What Is Apache Airflow

What Is Apache Airflow

February 12, 2023 data engineering 0
what is apache airflow

 

Apache Airflow is an extremely popular tool that data engineers rely on.

But why?

Why do data engineers like Airflow? Also, what does the Apache Airflow event do?

In this article, we will answer questions like:

  • What is Airflow?
  • What is a DAG?
  • Why do people use Apache Airflow?
  • Why do we like Airflow?
  • What are the downsides to Airflow?
  • Who are Apache Airflows’ competitors?

What is Apache Airflow?

Let’s make this short; Apache Airflow is a workflow orchestration tool. To dig deeper into that, Airflow allows end-users to set up sequences of tasks that are effortlessly turned into what are called Directed Acyclic Graphs (DAGs). We’ll talk a little more about DAGs later. But overall, Airflow uses several other key components to take said DAGs, such as Airflow’s Scheduler, web server, and a meta-database to help data engineers actually manage Airflow.

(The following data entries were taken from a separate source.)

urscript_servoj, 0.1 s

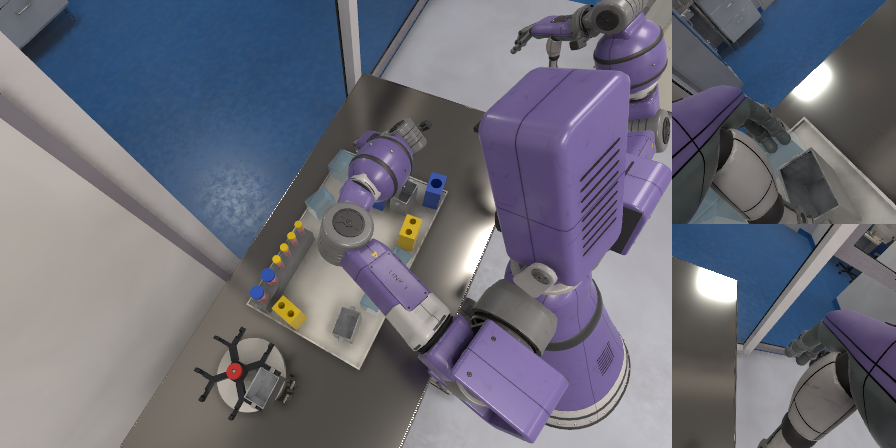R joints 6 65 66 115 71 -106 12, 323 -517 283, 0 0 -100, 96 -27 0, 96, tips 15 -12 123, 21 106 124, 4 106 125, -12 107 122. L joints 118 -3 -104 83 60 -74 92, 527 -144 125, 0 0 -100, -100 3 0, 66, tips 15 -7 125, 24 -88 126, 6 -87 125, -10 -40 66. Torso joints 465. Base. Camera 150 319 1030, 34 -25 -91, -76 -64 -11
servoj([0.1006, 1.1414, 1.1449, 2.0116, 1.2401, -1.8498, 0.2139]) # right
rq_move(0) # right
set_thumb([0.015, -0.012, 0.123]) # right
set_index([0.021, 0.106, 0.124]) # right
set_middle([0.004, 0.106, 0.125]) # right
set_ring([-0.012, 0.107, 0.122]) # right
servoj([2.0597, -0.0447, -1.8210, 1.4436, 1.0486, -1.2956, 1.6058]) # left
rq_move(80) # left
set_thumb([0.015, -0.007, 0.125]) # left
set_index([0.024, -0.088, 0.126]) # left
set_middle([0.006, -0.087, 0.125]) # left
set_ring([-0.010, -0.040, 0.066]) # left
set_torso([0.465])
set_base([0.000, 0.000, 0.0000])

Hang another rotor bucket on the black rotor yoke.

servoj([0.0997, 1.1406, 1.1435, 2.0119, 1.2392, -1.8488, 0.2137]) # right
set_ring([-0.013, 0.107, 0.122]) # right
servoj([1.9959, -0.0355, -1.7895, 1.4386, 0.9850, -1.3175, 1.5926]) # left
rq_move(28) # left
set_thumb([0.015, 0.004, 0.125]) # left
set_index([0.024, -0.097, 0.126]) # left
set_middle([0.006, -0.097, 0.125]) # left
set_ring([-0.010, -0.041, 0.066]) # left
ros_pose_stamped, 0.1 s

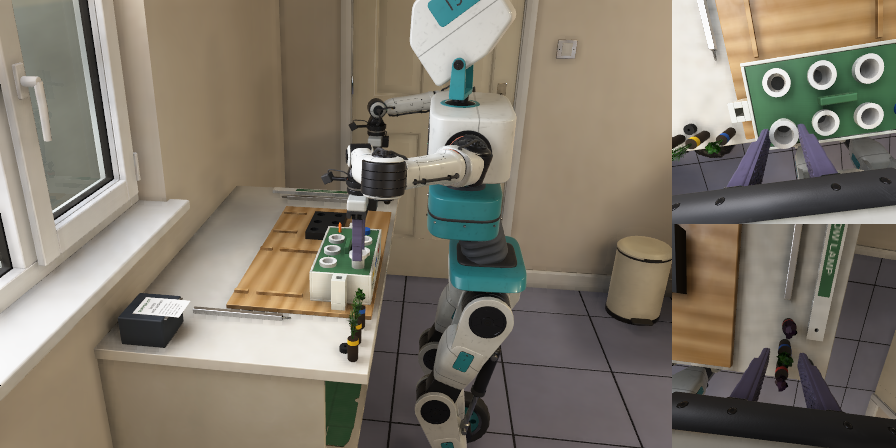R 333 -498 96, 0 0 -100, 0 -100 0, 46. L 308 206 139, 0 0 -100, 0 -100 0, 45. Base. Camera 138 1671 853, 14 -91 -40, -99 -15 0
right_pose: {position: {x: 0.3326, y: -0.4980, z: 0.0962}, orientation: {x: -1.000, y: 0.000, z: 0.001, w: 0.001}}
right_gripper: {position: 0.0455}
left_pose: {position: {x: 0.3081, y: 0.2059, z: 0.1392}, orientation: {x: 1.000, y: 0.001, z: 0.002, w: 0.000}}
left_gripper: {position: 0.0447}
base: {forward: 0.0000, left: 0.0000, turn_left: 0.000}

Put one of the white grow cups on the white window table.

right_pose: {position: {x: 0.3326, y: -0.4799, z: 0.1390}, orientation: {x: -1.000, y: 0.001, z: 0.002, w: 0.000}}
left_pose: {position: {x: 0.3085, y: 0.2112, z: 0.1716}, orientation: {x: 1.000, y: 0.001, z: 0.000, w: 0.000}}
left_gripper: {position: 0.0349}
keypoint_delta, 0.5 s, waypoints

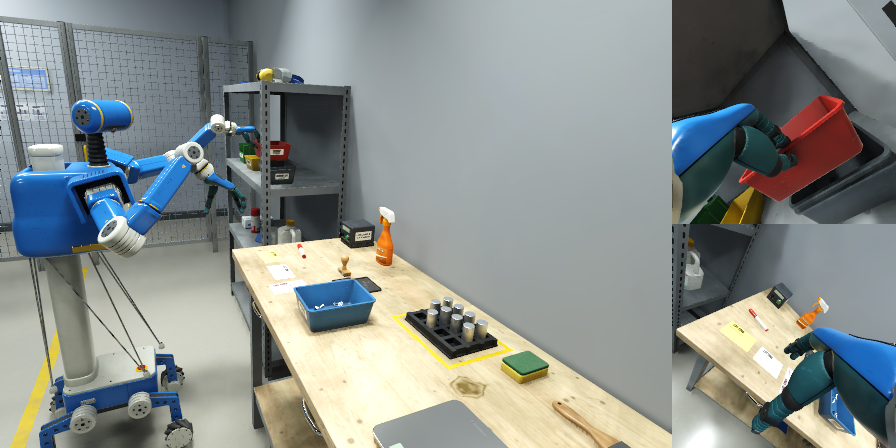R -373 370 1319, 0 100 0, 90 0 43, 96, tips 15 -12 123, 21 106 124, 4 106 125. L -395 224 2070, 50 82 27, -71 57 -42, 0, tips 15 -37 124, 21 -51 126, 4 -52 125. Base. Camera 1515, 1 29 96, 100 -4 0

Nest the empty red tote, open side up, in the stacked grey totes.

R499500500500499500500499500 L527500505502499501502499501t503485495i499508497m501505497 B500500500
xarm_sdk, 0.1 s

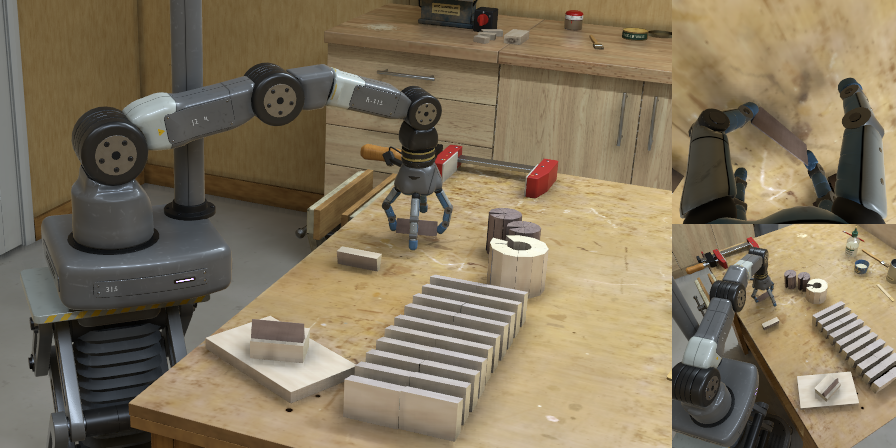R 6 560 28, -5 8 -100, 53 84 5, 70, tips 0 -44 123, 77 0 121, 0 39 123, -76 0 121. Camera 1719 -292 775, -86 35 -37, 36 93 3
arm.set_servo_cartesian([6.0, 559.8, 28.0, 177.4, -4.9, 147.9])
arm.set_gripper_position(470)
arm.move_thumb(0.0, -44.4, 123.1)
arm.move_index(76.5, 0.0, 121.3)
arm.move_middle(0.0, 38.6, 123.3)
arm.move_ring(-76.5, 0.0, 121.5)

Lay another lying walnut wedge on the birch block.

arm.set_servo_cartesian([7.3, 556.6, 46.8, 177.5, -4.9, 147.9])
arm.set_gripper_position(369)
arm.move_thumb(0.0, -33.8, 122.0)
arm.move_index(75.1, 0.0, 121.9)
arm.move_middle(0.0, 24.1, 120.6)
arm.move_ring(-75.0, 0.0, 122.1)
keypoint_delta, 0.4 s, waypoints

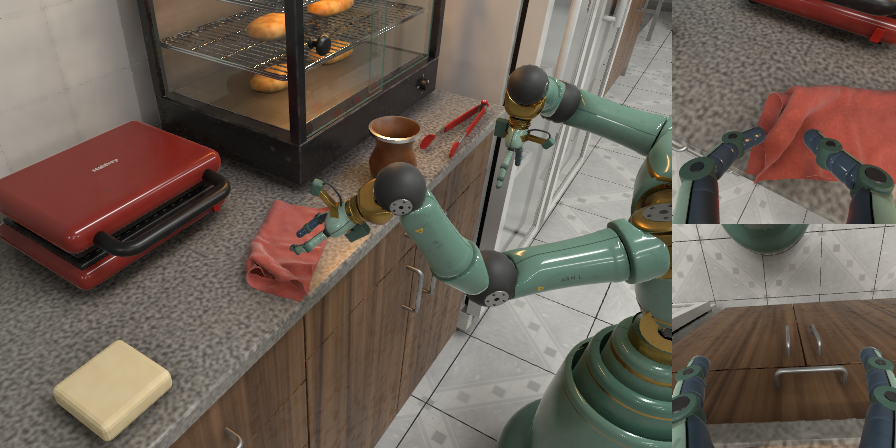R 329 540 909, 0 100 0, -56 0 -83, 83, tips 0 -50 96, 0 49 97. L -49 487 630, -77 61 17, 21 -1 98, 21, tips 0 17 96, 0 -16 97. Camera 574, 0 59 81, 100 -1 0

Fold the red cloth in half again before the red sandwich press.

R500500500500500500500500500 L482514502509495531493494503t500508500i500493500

Even when working with complex DAGs, changes are easily made thanks to a robust set of command line utilities. With an advanced user interface, visualizing pipelines is simple, allowing teams to monitor production, progress, and problems efficiently. Defining workflows as code, maintaining, versioning, testing, and collaborating with them is made simpler. That makes Apache Airflow a fantastic platform for workflow orchestration, and MWAA only makes it better.

What Is a DAG?

what is a dag

Before digging deeper into why data engineers like Airflow, it’s essential we understand a necessary concept both libraries have in common. Both, essentially, build what is known as a directed acyclic graph (DAG). A DAG is a collection of tasks that run in a specific order with dependencies on previous tasks.

For example, if we had three tasks named Foo, Bar, and FooBar, it might be the case that Foo runs first, and Bar and FooBar depend on Foo finishing.

This would create a basic graph like the one below. As you can see, there’s a clear path. Now imagine this with tens of hundreds of tasks.

Large data organizations have massive DAGs with dependencies on dependencies. Having clear access to the DAG allows companies to track where things are going wrong and doesn’t allow insufficient data into their ecosystems.If something fails, it’ll often force the tasks downstream to wait until their dependencies are complete.

what is airflow data

What People Use Airflow For?

One more point before digging into why you should use Airflow: Airflow is billed as a workflow orchestration tool, also known as a general automation tool. But, when it comes to data engineers, we generally use it as a data pipeline/ETL/ELT solution. Yes, there are discussions about the unbundling of Airflow, but overall, in terms of my anecdotal experience, it’s used as everything in a data pipeline. It runs SQL, API connections, and even machine learning models.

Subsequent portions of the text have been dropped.